Kultur / 12.08.2019 • 20:00 Uhr / 5 Minuten Lesezeit
Festspielkonzert im Kunsthaus Bregenz. BF/ANJA KÖHLER

Einblick vier ins Opernatelier der Festspiele verrät den Einflussbereich des Vorarlberger Komponisten Alexander Moosbrugger.

BREGENZ Das Versteckspiel, das die Festspiele mit ihren Besuchern beim Opernatelier treiben und über zwei Jahre lang in sogenannten „Einblicken“ immer nur ein Stückchen eines geplanten neuen Opernprojekts freigeben, hält die Spannung aufrecht und trägt auch in zweiter Auflage Früchte. Der vierte dieser Einblicke im Kunsthaus war überlaufen von Interessenten, die wissen wollten, wie es denn mit der Entstehung von Alexander Moosbruggers erster Oper weitergeht.
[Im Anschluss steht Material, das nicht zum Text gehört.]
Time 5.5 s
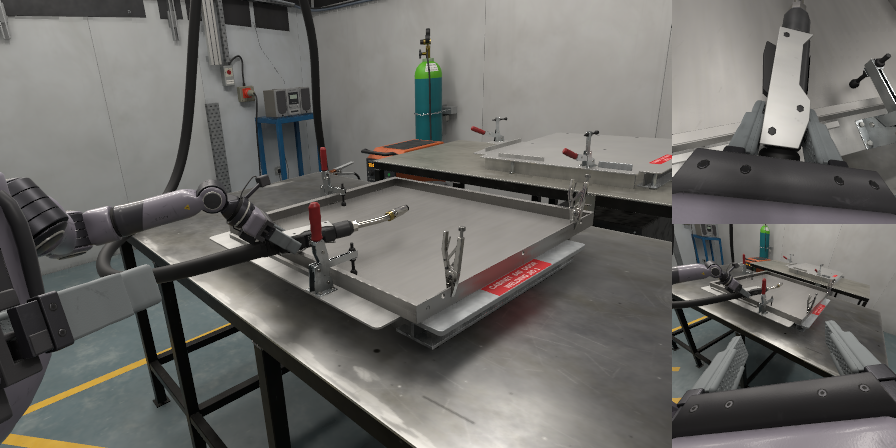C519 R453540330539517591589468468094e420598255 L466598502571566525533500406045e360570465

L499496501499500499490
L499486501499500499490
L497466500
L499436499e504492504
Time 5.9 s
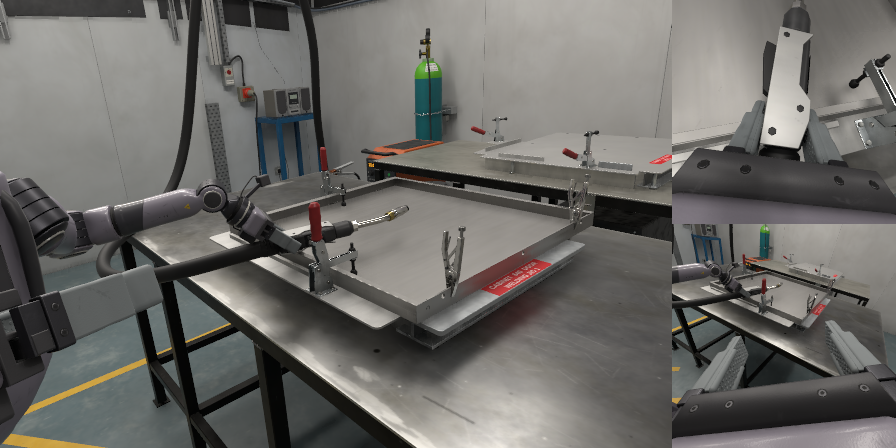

Klar ist im Moment: Das Auftragswerk an den Bregenzerwälder Komponisten heißt „Wind“ und beruht auf dem 1499 erschienenen, bis heute geheimnisumwitterten Buch „Hypnerotomachia Polyphili“ des Dominikaners Francesco Colonna, das von der Liebe Polyphilos zu Polia erzählt und mit zahlreichen Holzschnitten illustriert ist. „Wind“ ist aber auch der Fachausdruck für die richtige Erzeugung und Modellierung der Druckluft in einer Orgel. Und ein solches Instrument wird auch im Zentrum der Uraufführung 2020 stehen, eigens erbaut durch die Firma Rieger nach Moosbruggers Vorstellungen als kundiger Organist. Die Anzahl von 172 Pfeifen verweist auf die Zahl der Holzschnitt-Abbildungen im Buch, mit der Veränderung der Luftzufuhr will Moosbrugger die unterschiedlichsten Klangwelten der Orgel experimentell ausloten und erweitern. Den Raum dazu entwirft die bildende Künstlerin Flaka Haliti, als Regisseur wurde Jan Eßinger verpflichtet.

Die Ohren öffnen

Diesmal geht es im koproduzierenden KUB freilich nicht um die Orgel, sondern um den musikalischen Einflussbereich Moosbruggers in einem Konzert des in Vorarlberg durch die Bludenzer „Tage zeitgemäßer Musik“ bekannten Spezialensembles Phace. Als Kurator hat er dafür ein feinsinnig aufeinander bezogenes Programm komponiert, das die gegensätzlichen Pole seiner musikalischen Quellen zueinander in Kontrast oder in einen Kontext stellt und damit dem aufmerksamen Zuhörer auch die Ohren öffnet für die kommende Opern-Uraufführung. Moosbruggers wundersame Klangwelt reicht schon mal bis Gottvater Johann Sebastian Bach zurück mit Alter Musik, auf die er sich gern beruft. Aber es wäre nicht Moosbrugger, wenn er dessen scheue, knappe Invention nach Glenn Goulds Originalfassung nicht gleich sechs Mal in eigenen und fremden Analysen verwandeln ließe: in Regers Romantik getaucht, mit Haydns Kaiserhymne verwoben, mit Zuspielungen verfremdet.  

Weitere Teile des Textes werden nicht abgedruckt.